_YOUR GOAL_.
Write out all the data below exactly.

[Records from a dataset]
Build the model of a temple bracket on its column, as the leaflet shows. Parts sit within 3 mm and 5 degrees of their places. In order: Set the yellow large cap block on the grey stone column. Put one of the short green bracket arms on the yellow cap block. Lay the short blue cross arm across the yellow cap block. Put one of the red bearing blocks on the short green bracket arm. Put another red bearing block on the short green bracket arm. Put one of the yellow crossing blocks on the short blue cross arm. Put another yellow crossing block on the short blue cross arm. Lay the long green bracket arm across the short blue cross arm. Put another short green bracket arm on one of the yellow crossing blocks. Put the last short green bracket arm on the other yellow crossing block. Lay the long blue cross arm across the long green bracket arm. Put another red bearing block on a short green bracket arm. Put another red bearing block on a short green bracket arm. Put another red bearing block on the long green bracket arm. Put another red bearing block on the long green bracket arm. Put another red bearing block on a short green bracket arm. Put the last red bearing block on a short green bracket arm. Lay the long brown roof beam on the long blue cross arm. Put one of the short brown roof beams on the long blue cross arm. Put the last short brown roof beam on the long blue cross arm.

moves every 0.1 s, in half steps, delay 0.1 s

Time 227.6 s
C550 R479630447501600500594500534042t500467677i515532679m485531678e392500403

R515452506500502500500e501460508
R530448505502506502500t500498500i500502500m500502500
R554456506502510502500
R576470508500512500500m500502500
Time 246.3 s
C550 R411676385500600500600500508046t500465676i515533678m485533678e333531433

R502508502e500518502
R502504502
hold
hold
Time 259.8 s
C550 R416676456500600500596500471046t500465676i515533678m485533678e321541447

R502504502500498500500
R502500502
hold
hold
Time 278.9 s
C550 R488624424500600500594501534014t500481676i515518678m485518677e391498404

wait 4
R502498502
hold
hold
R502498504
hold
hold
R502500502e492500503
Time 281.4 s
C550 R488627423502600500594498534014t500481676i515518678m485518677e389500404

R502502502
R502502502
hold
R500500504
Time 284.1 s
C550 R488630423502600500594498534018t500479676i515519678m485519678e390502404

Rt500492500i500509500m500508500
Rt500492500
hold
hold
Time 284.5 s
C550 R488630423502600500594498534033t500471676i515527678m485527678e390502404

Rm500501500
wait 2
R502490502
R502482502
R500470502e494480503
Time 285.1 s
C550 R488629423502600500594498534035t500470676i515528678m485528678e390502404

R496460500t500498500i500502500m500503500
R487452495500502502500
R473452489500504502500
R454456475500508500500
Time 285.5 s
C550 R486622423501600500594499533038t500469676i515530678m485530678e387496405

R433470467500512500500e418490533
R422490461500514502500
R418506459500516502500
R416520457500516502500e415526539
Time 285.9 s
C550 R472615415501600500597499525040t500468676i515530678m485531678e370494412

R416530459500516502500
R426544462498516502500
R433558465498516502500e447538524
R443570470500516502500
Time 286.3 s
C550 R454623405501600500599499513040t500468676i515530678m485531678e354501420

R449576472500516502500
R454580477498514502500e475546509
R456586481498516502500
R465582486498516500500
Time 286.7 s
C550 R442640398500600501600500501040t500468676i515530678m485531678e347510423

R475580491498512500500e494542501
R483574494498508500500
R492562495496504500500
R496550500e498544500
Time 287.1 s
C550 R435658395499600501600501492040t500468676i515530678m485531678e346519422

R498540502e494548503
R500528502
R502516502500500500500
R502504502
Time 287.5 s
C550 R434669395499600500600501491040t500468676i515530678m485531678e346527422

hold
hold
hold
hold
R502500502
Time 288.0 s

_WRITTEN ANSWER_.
Build the model of a temple bracket on its column, as the leaflet shows. Parts sit within 3 mm and 5 degrees of their places. In order: Set the yellow large cap block on the grey stone column. Put one of the short green bracket arms on the yellow cap block. Lay the short blue cross arm across the yellow cap block. Put one of the red bearing blocks on the short green bracket arm. Put another red bearing block on the short green bracket arm. Put one of the yellow crossing blocks on the short blue cross arm. Put another yellow crossing block on the short blue cross arm. Lay the long green bracket arm across the short blue cross arm. Put another short green bracket arm on one of the yellow crossing blocks. Put the last short green bracket arm on the other yellow crossing block. Lay the long blue cross arm across the long green bracket arm. Put another red bearing block on a short green bracket arm. Put another red bearing block on a short green bracket arm. Put another red bearing block on the long green bracket arm. Put another red bearing block on the long green bracket arm. Put another red bearing block on a short green bracket arm. Put the last red bearing block on a short green bracket arm. Lay the long brown roof beam on the long blue cross arm. Put one of the short brown roof beams on the long blue cross arm. Put the last short brown roof beam on the long blue cross arm.

moves every 0.1 s, in half steps, delay 0.1 s

Time 227.6 s
C550 R479630447501600500594500534042t500467677i515532679m485531678e392500403

R515452506500502500500e501460508
R530448505502506502500t500498500i500502500m500502500
R554456506502510502500
R576470508500512500500m500502500
Time 246.3 s
C550 R411676385500600500600500508046t500465676i515533678m485533678e333531433

R502508502e500518502
R502504502
hold
hold
Time 259.8 s
C550 R416676456500600500596500471046t500465676i515533678m485533678e321541447

R502504502500498500500
R502500502
hold
hold
Time 278.9 s
C550 R488624424500600500594501534014t500481676i515518678m485518677e391498404

wait 4
R502498502
hold
hold
R502498504
hold
hold
R502500502e492500503
Time 281.4 s
C550 R488627423502600500594498534014t500481676i515518678m485518677e389500404

R502502502
R502502502
hold
R500500504
Time 284.1 s
C550 R488630423502600500594498534018t500479676i515519678m485519678e390502404

Rt500492500i500509500m500508500
Rt500492500
hold
hold
Time 284.5 s
C550 R488630423502600500594498534033t500471676i515527678m485527678e390502404

Rm500501500
wait 2
R502490502
R502482502
R500470502e494480503
Time 285.1 s
C550 R488629423502600500594498534035t500470676i515528678m485528678e390502404

R496460500t500498500i500502500m500503500
R487452495500502502500
R473452489500504502500
R454456475500508500500
Time 285.5 s
C550 R486622423501600500594499533038t500469676i515530678m485530678e387496405

R433470467500512500500e418490533
R422490461500514502500
R418506459500516502500
R416520457500516502500e415526539
Time 285.9 s
C550 R472615415501600500597499525040t500468676i515530678m485531678e370494412

R416530459500516502500
R426544462498516502500
R433558465498516502500e447538524
R443570470500516502500
Time 286.3 s
C550 R454623405501600500599499513040t500468676i515530678m485531678e354501420

R449576472500516502500
R454580477498514502500e475546509
R456586481498516502500
R465582486498516500500
Time 286.7 s
C550 R442640398500600501600500501040t500468676i515530678m485531678e347510423

R475580491498512500500e494542501
R483574494498508500500
R492562495496504500500
R496550500e498544500
Time 287.1 s
C550 R435658395499600501600501492040t500468676i515530678m485531678e346519422

R498540502e494548503
R500528502
R502516502500500500500
R502504502
Time 287.5 s
C550 R434669395499600500600501491040t500468676i515530678m485531678e346527422

hold
hold
hold
hold
R502500502
Time 288.0 s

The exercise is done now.